Amber’s hands have closed around mine, massaging the bases of my palms, and it’s something of a struggle to get any words out. “Not really,” I manage to say. “But is it necessary?”

“No, it is not.” Sara’s voice is unexpectedly firm. “I am confident in my understanding of our plan for the final round of this tournament, and I endorse it. Given that, there is no need to consider or analyze the other side of the bracket.”

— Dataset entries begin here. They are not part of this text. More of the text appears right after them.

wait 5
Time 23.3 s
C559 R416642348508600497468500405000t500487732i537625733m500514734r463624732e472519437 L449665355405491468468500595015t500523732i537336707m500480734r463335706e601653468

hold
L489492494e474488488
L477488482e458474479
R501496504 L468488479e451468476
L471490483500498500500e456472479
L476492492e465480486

I crack an eye open, half-rolling first one way, then the other. “Is it really that obvious?”

“It is to me!” Vonne grins at me.

“Ain’t any of my business, but…”

“Magelord, Adinah’s grace is lost upon you.”

I blink at that, and turn to look behind me meaningfully. “My lord, she says you are not meant for subtlety.” As she answers my unspoken question, Amber’s grin turns impish without changing in the slightest, which is a pretty good trick. “Nor do I have it in myself to disagree. So! My lord shall rest, and those who wish to watch Flight and Order shall do so without him.”